The other day I got a call from an old friend Bill. He runs a small business with about 40 employees. Bill is a good guy who generally knows what he can and cannot do lawfully, but he sometimes calls me to make sure he’s right.
Bill told me he has a long time employee named Mark that Bill is thinking about letting go. According to Bill Mark is no longer able to do the work. I began asking Bill the usual questions.
“What is Mark’s race?”“He’s white.” That pretty much eliminates any sort of race or color discrimination claim. Let’s see about the rest of Title VII.
“Do you have any females that do what Mark does?” “No. He’s a field laborer in my concrete business.”That takes care of sex discrimination.
“Do you know Mark’s religion?”
“No, I don’t. I know he doesn’t go to my church.”
“But, that isn’t a factor here, is it Bill?”
“No.” Okay, that eliminates religious discrimination.
“Do you know Mark’s national origin?” “I assume he’s American.”
Then there is no national origin discrimination either. That clears any Title Vii issues. Let’s look at other possible issues.
“Is Mark disabled in any way?” “Not really. He’s just much slower than he used to be.” “Bill, do you perceive that this is due to a disability of any kind?” “No, I think it is just age, but he just isn’t getting the work done.”
Well if he does not claim a disability and you don’t perceive him as disabled, he doesn’t have an Americans with Disabilities Act claim.
“How old is Mark?” “I think he’s about 45 years old.”
Then he is covered by the Age Discrimination in Employment Act. This is probably the greatest risk for the concrete contractor as the workforce gradually ages.
“Have you documented Mark’s inability to do the job?” “Not really. My crew leaders tell me that he’s just not cutting it. And on a couple of recent jobs we incurred overtime expenses that were caused by Mark’s slow performance – at least that’s what the crew leaders tell me.”
“Does Mark have a problem with any particular crew leader?” “No, all of the crew leaders think that Mark is the slowest worker and each tries to avoid having Mark on his crew.”
“Have you had any discussions with Mark about his performance problems?” “No, I am just trying to be proactive and look out for my business.”

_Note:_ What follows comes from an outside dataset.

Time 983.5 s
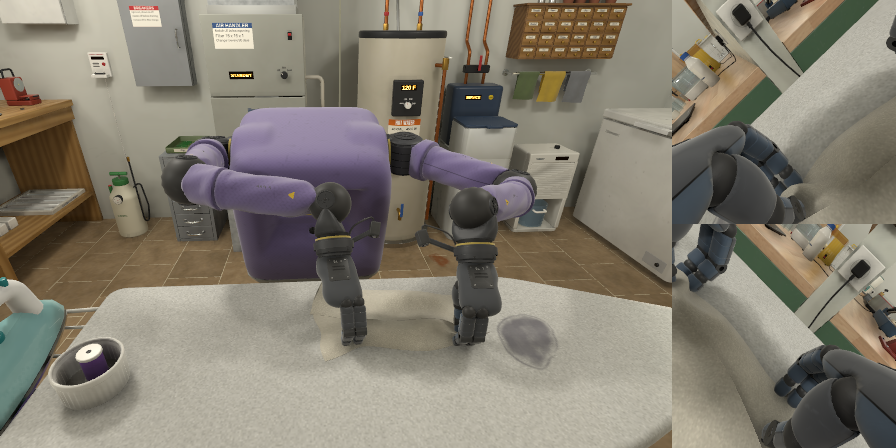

Okay, we have a white Caucasian American who is over 40 with no apparent disabilities or religious affiliation and whose performance failings have not really been documented. I recommended that Bill not fire Mark yet. Instead, I suggested that Bill put Mark on a “Performance Improvement Plan” with a defined goal and deadlines that they jointly discussed and agreed upon. This gives Bill the chance to document Mark’s problems and may lead Mark to the conclusion that he can no longer do the work.
Mark presents a situation that more and more concrete contractors will face as their work force ages. Although some workers will get injured, you would like to minimize this. Still more workers will just slow down. As the business owner, you have to decide how much is enough and where to draw the line. In doing so, it is vital that you be consistent and fair.
If possible, when you use a performance improvement plan, set realistic, attainable, measurable goals and deadlines. Consider reducing these to a written document so the worker can sign and keep a copy. Follow-up is critical in these circumstances. If the worker is permitted to “skip” a deadline, you will lose the ability to effectively discipline and/or manage the worker’s performance.
Documentation is also critical. As workers slow down, you need to have some objective measurement of the decline in performance. Otherwise, you are open to liability for (usually) age discrimination. Essentially, the worker claims that you are eliminating workers over 40 years of age in favor of younger, stronger workers. If you cannot demonstrate the worker’s decline in performance, the risk of losing a lawsuit is much higher. Absent an objective measurement, it is your word against your worker’s word, and juries are likely to believe that especially in the concrete industry, employers prefer younger, stronger workers in every case.
Using a formal plan can also lead the worker to quitting voluntarily, which virtually ensures that there will be no lawsuit. Of course, you need to have an honest, candid discussion with the worker as you set the plan terms.